Dependencies: websockets >= 12.0, pydantic >= 2.0, aiohttp >= 3.9.0, anyio >= 4.0, httpx >= 0.27.0
Quick Start
Async API (recommended)
import asyncio
from browseragentprotocol import BAPClient, role, text, label
async def main():
async with BAPClient("ws://localhost:9222") as client:
await client.launch(browser="chromium", headless=True)
await client.create_page(url="https://example.com")
await client.click(role("button", "Submit"))
await client.fill(label("Email"), "user@example.com")
screenshot = await client.screenshot()
print(f"Screenshot: {len(screenshot.data)} bytes")
asyncio.run(main())
Sync API (scripts and notebooks)
from browseragentprotocol import BAPClientSync, role
with BAPClientSync("ws://localhost:9222") as client:
client.launch(browser="chromium", headless=True)
client.create_page(url="https://example.com")

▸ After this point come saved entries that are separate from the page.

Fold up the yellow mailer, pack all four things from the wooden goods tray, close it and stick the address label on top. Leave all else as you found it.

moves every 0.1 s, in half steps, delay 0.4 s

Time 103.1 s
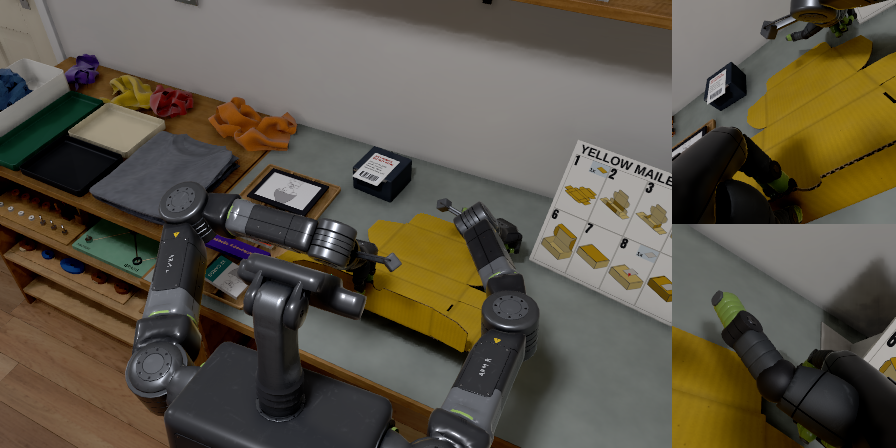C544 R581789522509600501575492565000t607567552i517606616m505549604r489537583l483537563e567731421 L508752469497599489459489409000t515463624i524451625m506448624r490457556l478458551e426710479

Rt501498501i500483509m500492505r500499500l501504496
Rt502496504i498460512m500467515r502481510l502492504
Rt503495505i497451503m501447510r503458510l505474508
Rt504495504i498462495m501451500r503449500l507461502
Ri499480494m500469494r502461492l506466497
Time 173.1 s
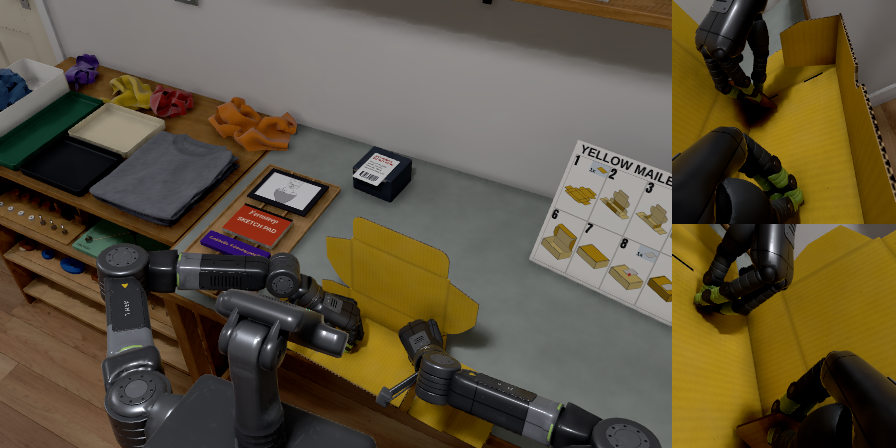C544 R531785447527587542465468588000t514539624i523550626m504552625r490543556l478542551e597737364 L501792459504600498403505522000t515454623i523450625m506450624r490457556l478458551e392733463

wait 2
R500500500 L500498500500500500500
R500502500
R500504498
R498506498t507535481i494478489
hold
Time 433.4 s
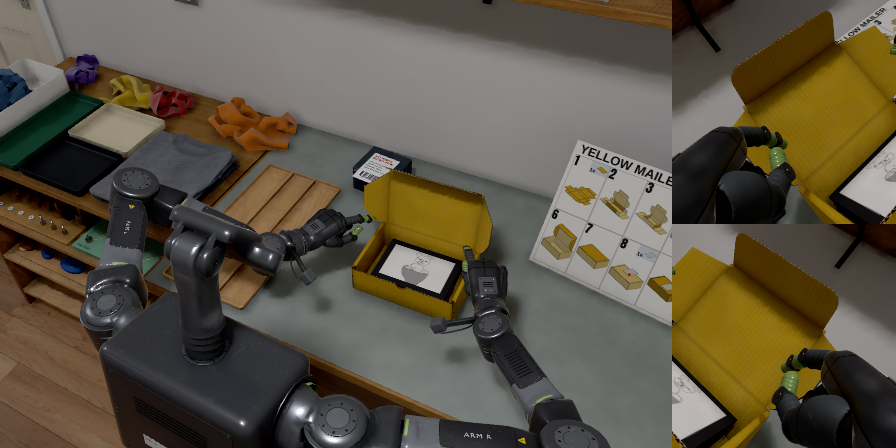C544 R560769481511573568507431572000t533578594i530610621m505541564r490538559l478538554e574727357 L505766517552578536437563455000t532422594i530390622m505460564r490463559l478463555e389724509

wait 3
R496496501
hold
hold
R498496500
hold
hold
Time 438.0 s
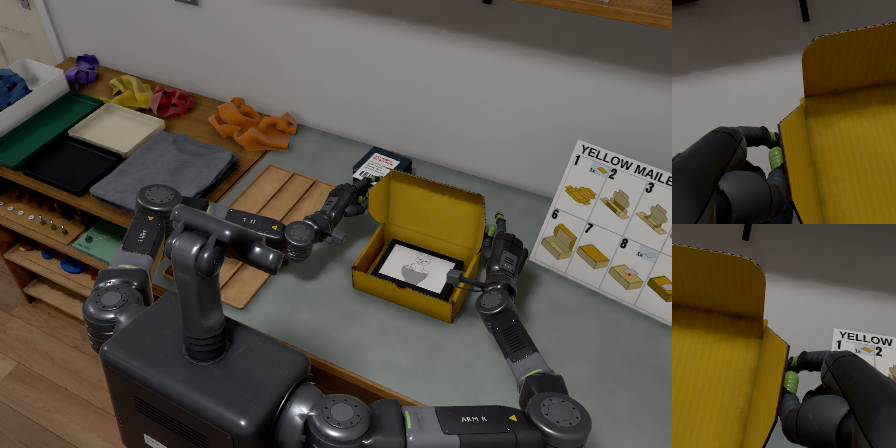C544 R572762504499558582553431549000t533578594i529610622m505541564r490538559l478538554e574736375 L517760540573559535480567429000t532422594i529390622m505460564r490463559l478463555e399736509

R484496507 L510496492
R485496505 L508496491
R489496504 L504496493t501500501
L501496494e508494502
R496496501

client.click(role("button", "Submit"))
screenshot = client.screenshot()
Session Helper
from browseragentprotocol.context import bap_session, role
async with bap_session(
"ws://localhost:9222",
start_url="https://example.com"
) as client:
await client.click(role("button", "Accept"))
content = await client.content()
Semantic Selectors
from browseragentprotocol import role, text, label, css, xpath, test_id, ref
role("button", "Submit") # ARIA role + accessible name
text("Sign in") # Visible text content
label("Email address") # Associated label
test_id("submit-button") # data-testid attribute
ref("@submitBtn") # Stable ref from observe
css(".btn-primary") # CSS selector
xpath("//button[@type='submit']") # XPath expression
API Mapping
The Python SDK mirrors the TypeScript API with snake_case naming:
| TypeScript | Python |
|---|
client.connect() | await client.connect() |
client.launch({...}) | await client.launch(browser=..., headless=...) |
client.createPage({url}) | await client.create_page(url=...) |
client.navigate(url) | await client.navigate(url) |
client.click(selector) | await client.click(selector) |
client.fill(selector, value) | await client.fill(selector, value) |
client.observe({...}) | await client.observe(...) |
client.act(steps) | await client.act(steps) |
client.extract({...}) | await client.extract(...) |
client.screenshot() | await client.screenshot() |
client.listPages() | await client.list_pages() |
client.closeBrowser() | await client.close_browser() |
Agent Methods
observe
observation = await client.observe(
include_accessibility=True,
include_interactive_elements=True,
include_screenshot=True,
max_elements=50,
annotate_screenshot=True,
)
for element in observation.interactive_elements:
print(f"{element.ref}: {element.role} - {element.name}")
act
from browseragentprotocol import BAPClient
result = await client.act([
BAPClient.step("action/fill", {"selector": label("Email"), "value": "user@example.com"}),
BAPClient.step("action/fill", {"selector": label("Password"), "value": "secret123"}),
BAPClient.step("action/click", {"selector": role("button", "Sign In")}),
])
print(f"Completed {result.completed}/{result.total} steps")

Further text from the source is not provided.